如果在eclipse上运行：传参需要加上集群的master的uri即 hdfs://master01:9000

输入路径参数： /data/wordcount/src

输出路径参数： /data/wordcount/dst

运行结果：

1、出现第一张图的结果表示有可能成功了，因为成功创建了输出目录；

2、进入part-r-00000查看内容，确认的确成功；

单词计数（按文件统计）：

只需要将单词计数的代码中的WordCountMapper类中的map方法添加如下代码片段：

FileSplit fp=(FileSplit)context.getInputSplit();

String fileName=fp.getPath().getName();

在给outKey设置值时就需要传“word+"\t"+filename”；

运行时传入参数是：

如果在eclipse上运行：传参需要加上集群的master的uri即 hdfs://master01:9000

输入路径参数： /data/wordcount/src

输出路径参数： /data/wordcount/dst

运行结果：

单词计数（每个文件中的出现次数）：

工程结构图：

代码：

 package com.mmzs.bigdata.yarn.mapreduce;

 import java.io.IOException;

 import org.apache.hadoop.io.LongWritable;

 import org.apache.hadoop.io.Text;

 import org.apache.hadoop.mapreduce.Mapper;

 import org.apache.hadoop.mapreduce.lib.input.FileSplit;

 public class WordTimeMapper01 extends Mapper<LongWritable, Text, Text, LongWritable>{

     private Text outKey;

     private LongWritable outValue;

     @Override

     protected void setup(Mapper<LongWritable, Text, Text, LongWritable>.Context context)

             throws IOException, InterruptedException {

         outKey = new Text();

         outValue = new LongWritable(1L);

     }

     @Override

     protected void map(LongWritable key, Text value, Mapper<LongWritable, Text, Text, LongWritable>.Context context)

             throws IOException, InterruptedException {

         FileSplit fp= (FileSplit) context.getInputSplit();

         String fileName = fp.getPath().getName();

         String line = value.toString();

         String[] words = line.split("\\s+");

         for (String word : words) {

             outKey.set(word+"\t"+fileName);

             context.write(outKey, outValue);

         }

     }

     @Override

     protected void cleanup(Mapper<LongWritable, Text, Text, LongWritable>.Context context)

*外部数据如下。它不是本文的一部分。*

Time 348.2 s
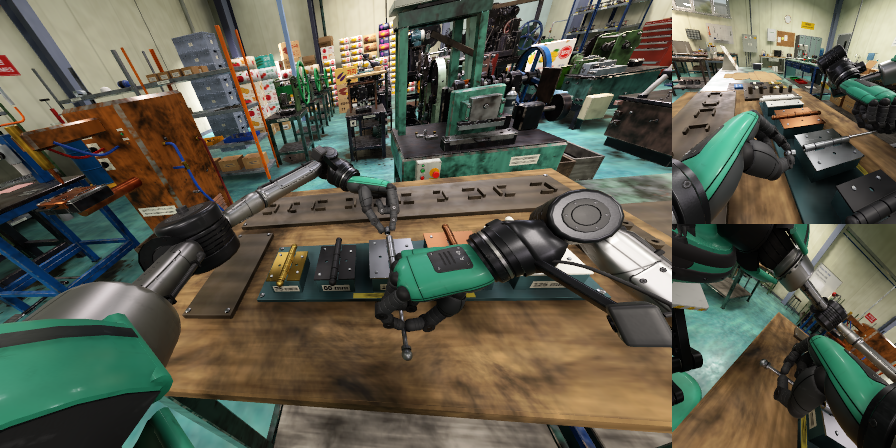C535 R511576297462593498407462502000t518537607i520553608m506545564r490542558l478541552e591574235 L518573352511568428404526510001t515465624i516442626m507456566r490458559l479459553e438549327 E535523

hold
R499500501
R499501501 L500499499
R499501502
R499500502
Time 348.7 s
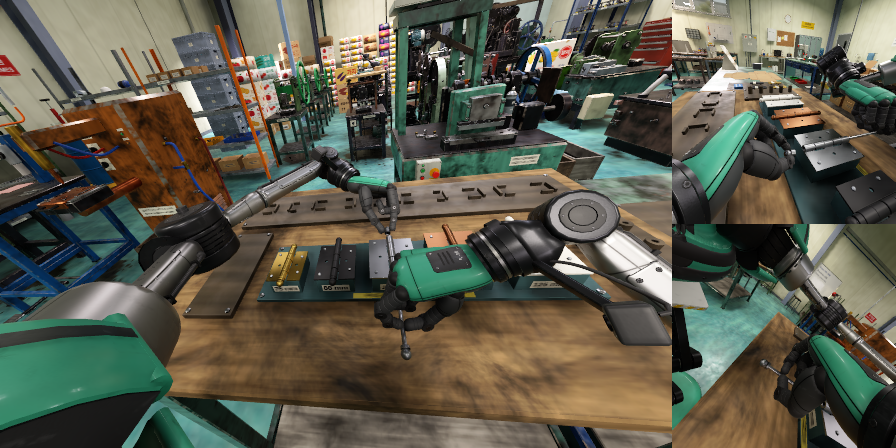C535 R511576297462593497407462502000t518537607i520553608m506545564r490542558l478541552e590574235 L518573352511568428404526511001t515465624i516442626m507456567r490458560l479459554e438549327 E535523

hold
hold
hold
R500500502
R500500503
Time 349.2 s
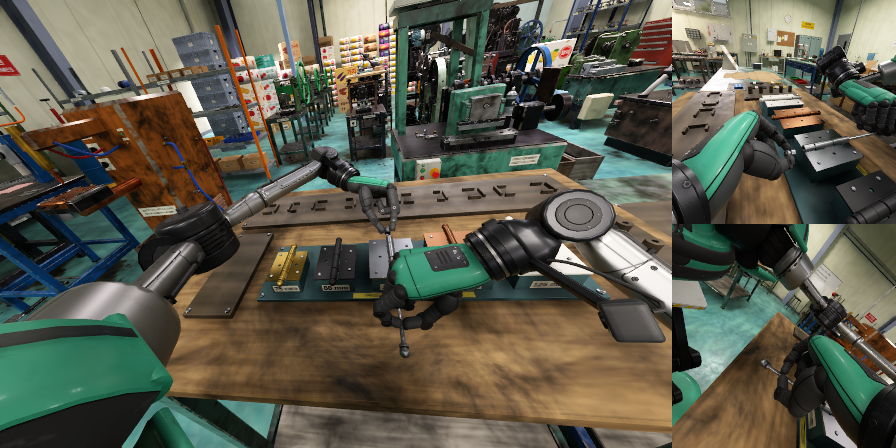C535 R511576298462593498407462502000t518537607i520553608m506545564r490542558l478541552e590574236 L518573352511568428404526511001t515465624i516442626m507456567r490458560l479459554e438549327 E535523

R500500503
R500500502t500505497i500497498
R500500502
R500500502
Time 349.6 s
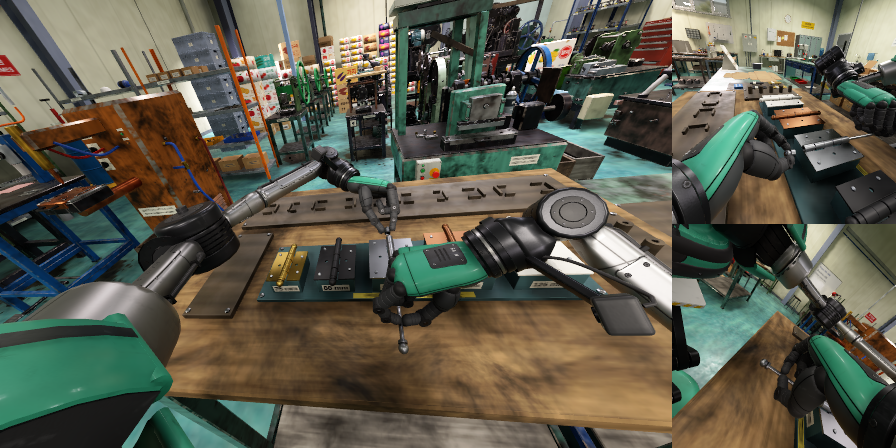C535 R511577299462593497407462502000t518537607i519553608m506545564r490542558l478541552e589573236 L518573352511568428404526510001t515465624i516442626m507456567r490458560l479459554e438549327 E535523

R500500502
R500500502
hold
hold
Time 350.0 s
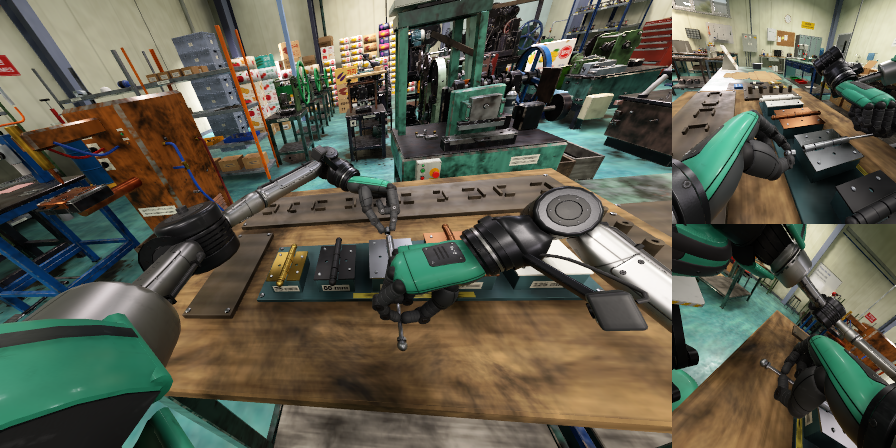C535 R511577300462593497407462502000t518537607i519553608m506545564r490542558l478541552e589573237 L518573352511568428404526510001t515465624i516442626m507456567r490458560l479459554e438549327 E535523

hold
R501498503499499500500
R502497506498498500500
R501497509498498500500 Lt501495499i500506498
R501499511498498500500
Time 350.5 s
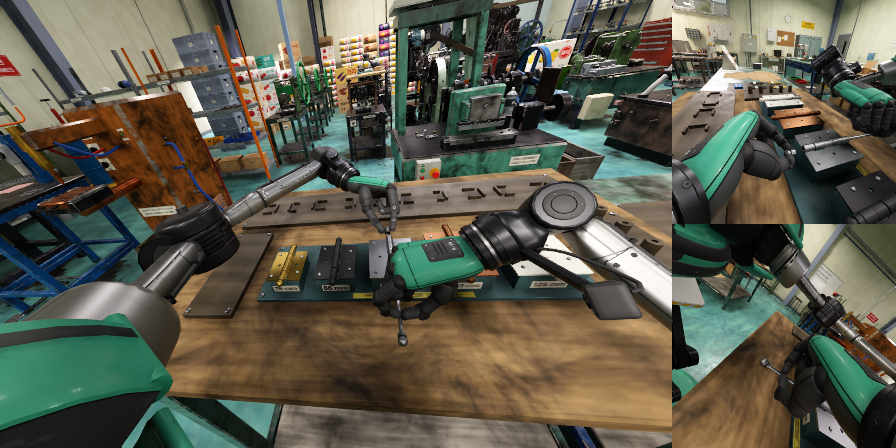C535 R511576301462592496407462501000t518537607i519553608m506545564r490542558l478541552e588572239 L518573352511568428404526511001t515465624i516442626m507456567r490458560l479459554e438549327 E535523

             throws IOException, InterruptedException {

         outKey = null;

         outValue = null;

     }

 }

WordTimeMapper01

 package com.mmzs.bigdata.yarn.mapreduce;

 import java.io.IOException;

 import java.util.Iterator;

 import org.apache.hadoop.io.LongWritable;

 import org.apache.hadoop.io.Text;

 import org.apache.hadoop.mapreduce.Reducer;

 import org.apache.hadoop.mapreduce.lib.input.FileSplit;

 public class WordTimeReducer01 extends Reducer<Text, LongWritable, Text, LongWritable> {

     private LongWritable outValue;

     @Override

     protected void setup(Reducer<Text, LongWritable, Text, LongWritable>.Context context)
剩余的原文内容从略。